Whilst we have clearly demonstrated that judge-made law in civil law systems exists and that the judge in not merely a 'mouthpiece' of the law, the incidence that binding precedent in civil law systems is not a rule indicates the strength and weight that is attributed to case law. The consequence of not having a principle of binding precedent is most obviously that it can not form the rationale as justification for judgements.
Less importantly but still a consequence that should be considered is the attitude of judges in that in cases where judges disagree with previous courts decisions, should he/she consider it an anathema to the code they will ignore it and judge on their rationale. Whilst the notion that no rule of binding precedent exists supports the mechanistic view of the judiciary, in the French system we can identify another means by which authority of decisions can be established.
In the French system lower courts normally follow the jurisprudence of the Cour de cassation. In the French legal system jurisprudence constandt is given precedent and is defined as a concordant series of decisions. 7 It follows that it is in the power of the judges to create principles through a series of similar decisions and thus creating law. Another distinction between the two legal systems is that of the premise that civil systems although purport to be clear and detailed are much more general and contain less law that common law systems.
This is simply a product of the fact that the common law system is ever evolving, always updated by new decisions and therefore extremely detailed in content whilst in civil systems codes remain largely un-edited, in that changes to the law and updates are much less frequent than its counterpart. 8 This characteristic is exemplified by the French code within the area of contract law, where the broad rule that a mistake nullifies an agreement if it concerns the 'substance' of the object to which the agreement relates.
9 The question arises what constitutes 'substance' and when this is paired with the mechanistic system of judgements in that the courts are not required to justify its interpretation of the word, or relate to previous decisions of the court we see the scope of judicial discretion that is granted to civil law judges.

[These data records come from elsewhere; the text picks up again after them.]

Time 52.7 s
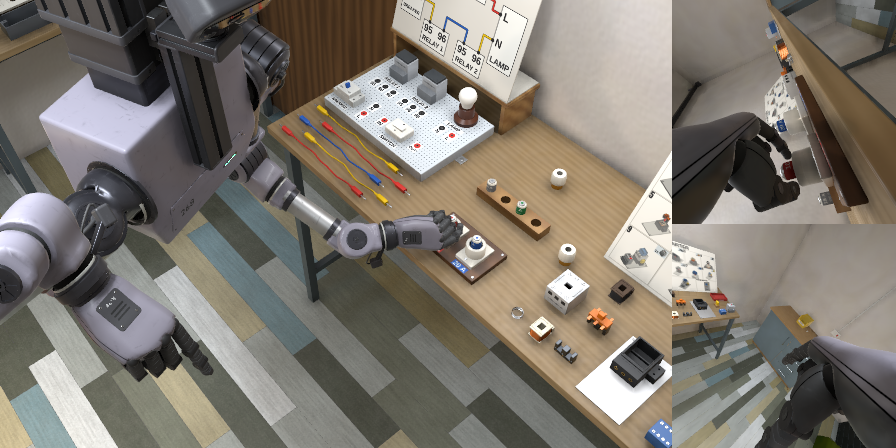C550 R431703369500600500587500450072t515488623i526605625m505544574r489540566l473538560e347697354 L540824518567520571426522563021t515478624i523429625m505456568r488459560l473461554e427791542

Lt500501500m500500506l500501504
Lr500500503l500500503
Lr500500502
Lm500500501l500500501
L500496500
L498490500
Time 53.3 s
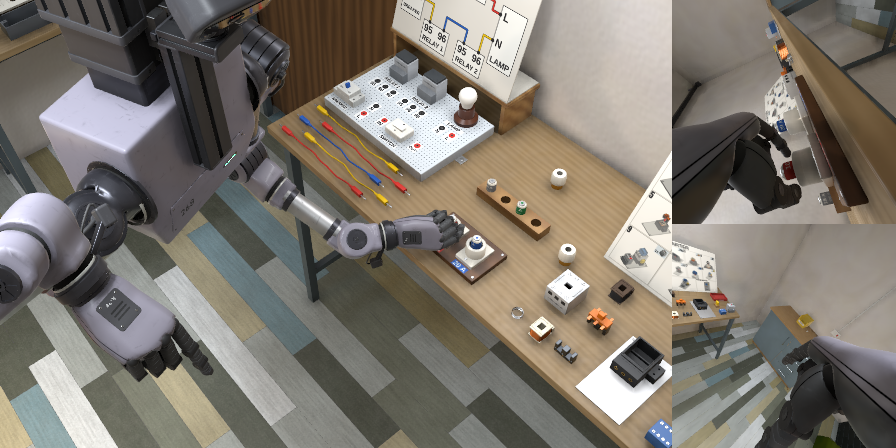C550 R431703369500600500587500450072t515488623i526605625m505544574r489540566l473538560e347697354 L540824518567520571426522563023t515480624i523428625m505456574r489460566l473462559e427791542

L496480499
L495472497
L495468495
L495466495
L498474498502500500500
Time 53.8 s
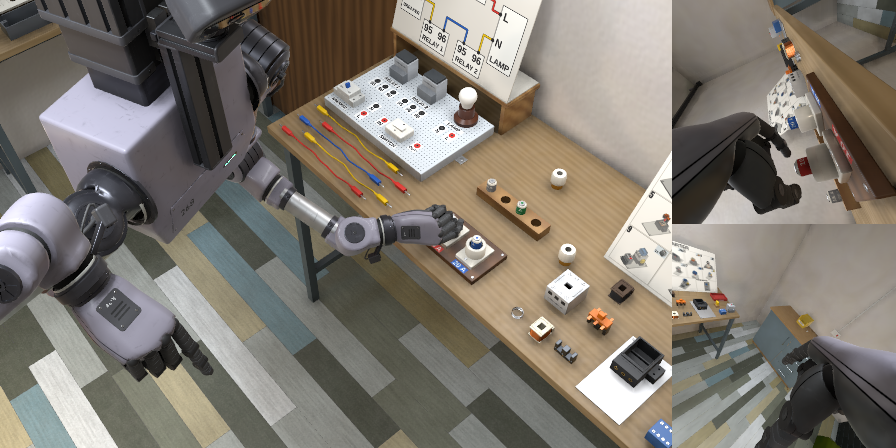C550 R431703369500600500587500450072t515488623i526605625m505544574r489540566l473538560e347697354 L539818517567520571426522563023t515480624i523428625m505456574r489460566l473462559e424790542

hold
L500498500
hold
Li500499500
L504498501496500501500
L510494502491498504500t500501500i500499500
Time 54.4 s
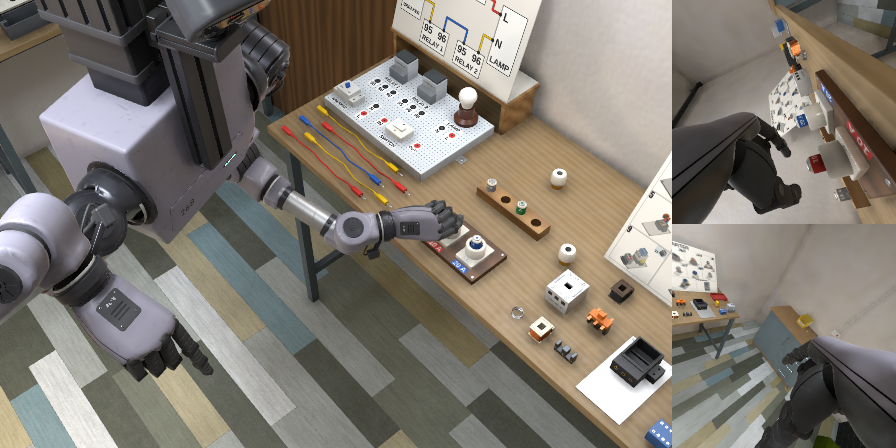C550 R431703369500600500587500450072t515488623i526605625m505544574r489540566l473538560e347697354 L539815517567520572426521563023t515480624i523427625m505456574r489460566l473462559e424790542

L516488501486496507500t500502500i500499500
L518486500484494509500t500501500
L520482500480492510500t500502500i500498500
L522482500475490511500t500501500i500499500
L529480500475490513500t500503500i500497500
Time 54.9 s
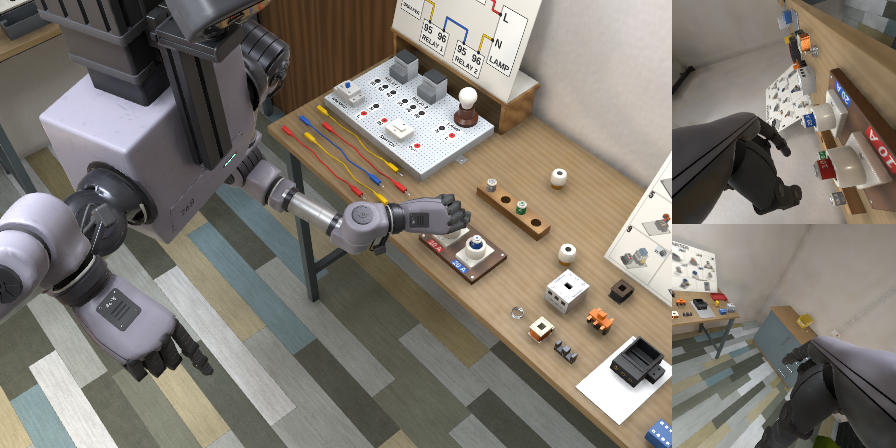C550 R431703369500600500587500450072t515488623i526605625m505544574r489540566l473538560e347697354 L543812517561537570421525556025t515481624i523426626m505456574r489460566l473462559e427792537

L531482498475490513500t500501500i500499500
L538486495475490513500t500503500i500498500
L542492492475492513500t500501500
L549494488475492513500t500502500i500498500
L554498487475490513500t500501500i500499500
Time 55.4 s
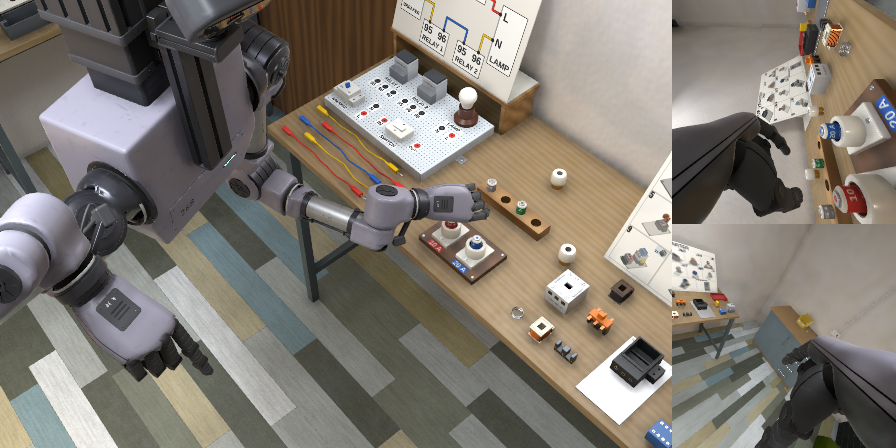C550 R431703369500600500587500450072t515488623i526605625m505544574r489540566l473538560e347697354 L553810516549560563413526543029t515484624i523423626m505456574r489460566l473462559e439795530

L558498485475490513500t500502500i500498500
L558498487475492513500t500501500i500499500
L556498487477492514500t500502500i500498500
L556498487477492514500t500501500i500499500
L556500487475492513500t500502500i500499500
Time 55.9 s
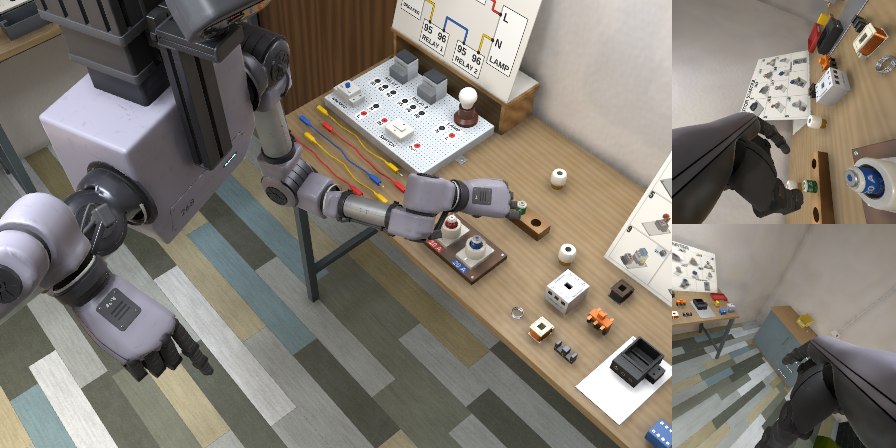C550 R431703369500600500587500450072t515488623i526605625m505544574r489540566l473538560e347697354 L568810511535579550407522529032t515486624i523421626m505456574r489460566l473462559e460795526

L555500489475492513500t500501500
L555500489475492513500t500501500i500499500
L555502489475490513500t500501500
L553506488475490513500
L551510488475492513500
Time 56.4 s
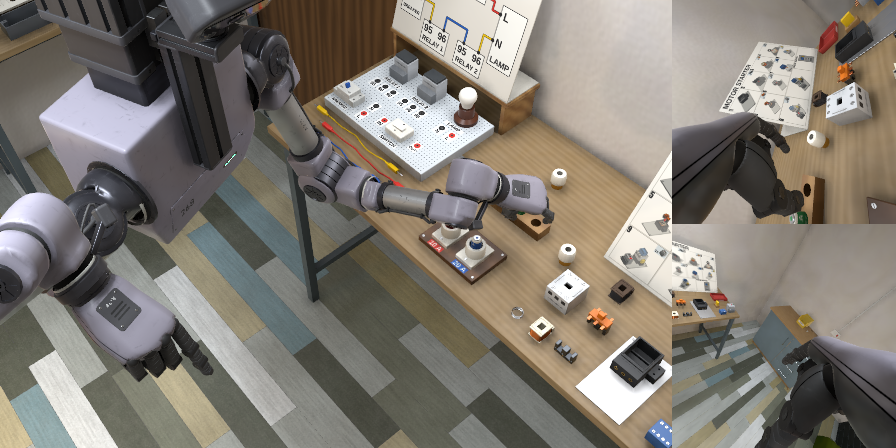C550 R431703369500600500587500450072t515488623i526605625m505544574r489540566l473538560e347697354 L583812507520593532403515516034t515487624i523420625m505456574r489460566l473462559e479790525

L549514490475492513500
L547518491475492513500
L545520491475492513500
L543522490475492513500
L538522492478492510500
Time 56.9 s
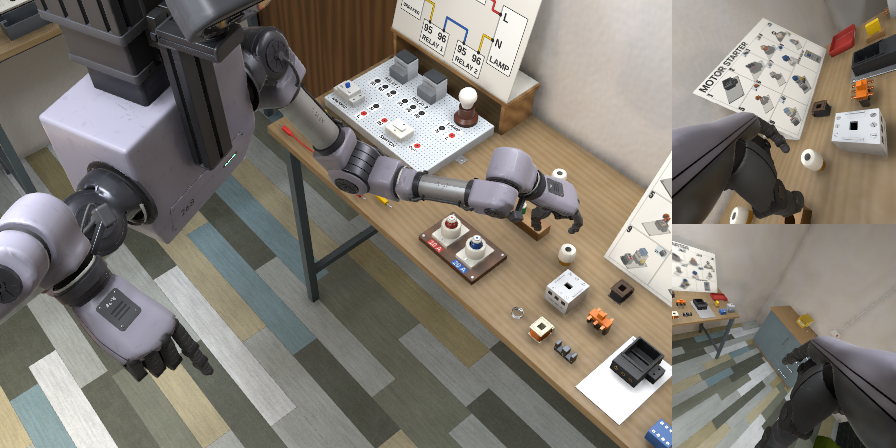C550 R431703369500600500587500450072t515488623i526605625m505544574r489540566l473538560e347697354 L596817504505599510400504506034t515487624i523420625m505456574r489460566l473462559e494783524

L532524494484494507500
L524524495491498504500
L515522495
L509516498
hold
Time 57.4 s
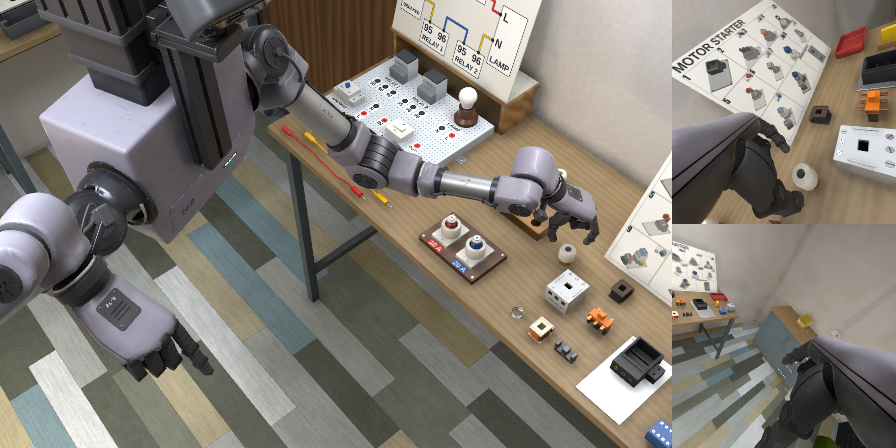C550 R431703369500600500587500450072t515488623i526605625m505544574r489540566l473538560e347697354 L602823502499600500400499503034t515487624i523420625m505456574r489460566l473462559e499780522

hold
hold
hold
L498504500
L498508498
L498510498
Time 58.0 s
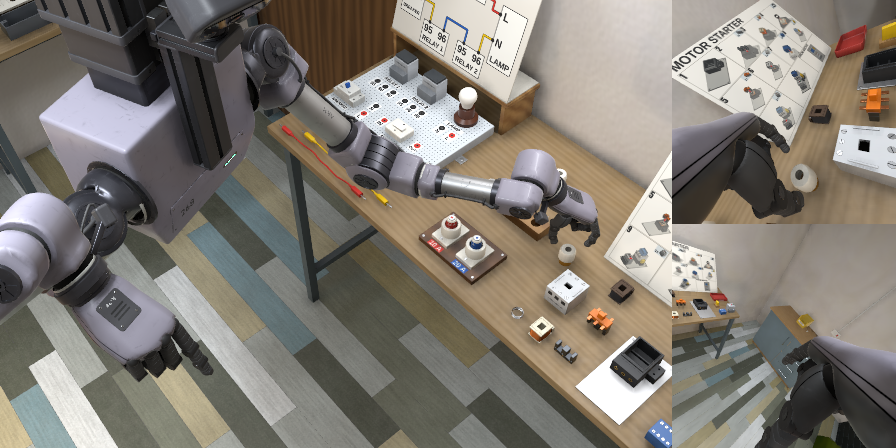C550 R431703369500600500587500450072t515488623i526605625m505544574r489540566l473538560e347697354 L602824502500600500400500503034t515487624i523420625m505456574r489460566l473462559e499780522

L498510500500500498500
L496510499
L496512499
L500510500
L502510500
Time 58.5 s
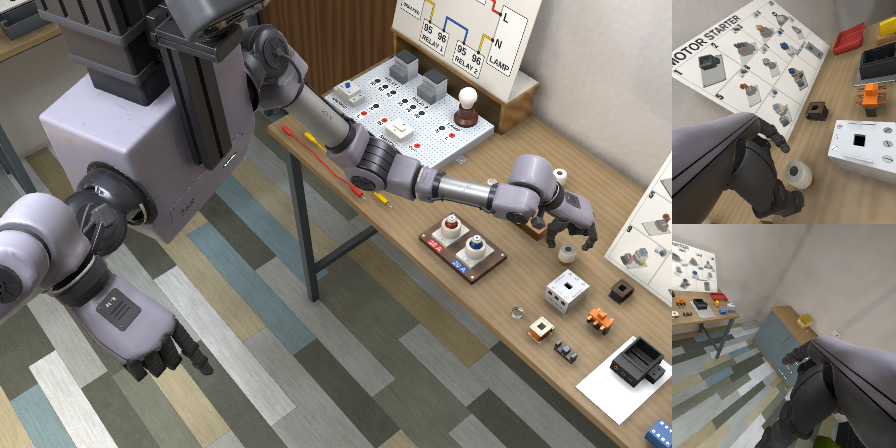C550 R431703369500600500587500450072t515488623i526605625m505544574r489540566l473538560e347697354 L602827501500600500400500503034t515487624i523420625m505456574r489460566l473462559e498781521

We can therefore conclude that whilst in the common law system the rule of binding precedent restricts the scope and decisions of judges within the hierarchy, the French or civil law judge though paradoxically should be confined to the rigid parameters of the written law, is often granted much wider discretionary power.
Coupled with the recognition that large areas of the law in civil systems are largely unwritten and therefore the role of the courts in stating the law in these areas are important and the role of the judges themselves in the collection of evidence in trials we can see that the role of the judge can not be simply restricted to being the 'mouthpiece of the law'.
Having stated this, the scope and judicial discretion granted can not be compared with that of the common law judges for it must be recognised that to its very foundation, as exemplified in the code civil, civil systems embody the separation of powers which is an ultimate limit to the power of the judiciary.